Mais qu’est-ce-à-dire de n’être pas naturaliste ? S’il veut dépasser le naturalisme, pourtant, c’est aussi bien la fascination du naturalisme que celle de Dostoïevski qui saisissent Léon-Paul Fargue et Francis Jourdain à leur première lecture de Bubu de Montaparnasse : « mystiques de Dostoïevski et du naturalisme. J’avais déjà noté quelques sensations analogues dans une petite nouvelle intitulée Marie Pamelart, ou la Rue Lepic » [3], écrit Fargue.
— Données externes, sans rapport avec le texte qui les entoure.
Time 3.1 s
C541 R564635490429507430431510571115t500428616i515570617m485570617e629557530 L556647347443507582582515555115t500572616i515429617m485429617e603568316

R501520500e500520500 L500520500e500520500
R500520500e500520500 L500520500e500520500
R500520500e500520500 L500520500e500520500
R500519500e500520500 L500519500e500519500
« Ma grand-mère était mendiante, mon père, qui était un enfant plein d’orgueil, a mendié lorsqu’il était trop jeune pour gagner son pain. J’appartiens à une génération qui n’est pas encore passé par les livres. [...] Il faut que je vous rappelle qu’il est en moi des vérités plus impérieuses que celles que vous appelez « les vérités françaises ». Vous séparez les nationalités, c’est ainsi que vous différenciez le monde, moi je sépare les classes. [...] Nous avons été murés comme des pauvres et, parfois, lorsque la Vie entrait chez nous, elle portait un bâton. Nous n’avons eu comme ressource que de nous aimer les uns les autres. C’est pourquoi j’écris toujours plus tendre que ma tête ne le commande. Je crois être en France le premier d’une race de pauvres qui soit allée dans les lettres.  » (Lettre de remerciement à Maurice Barrès) [4].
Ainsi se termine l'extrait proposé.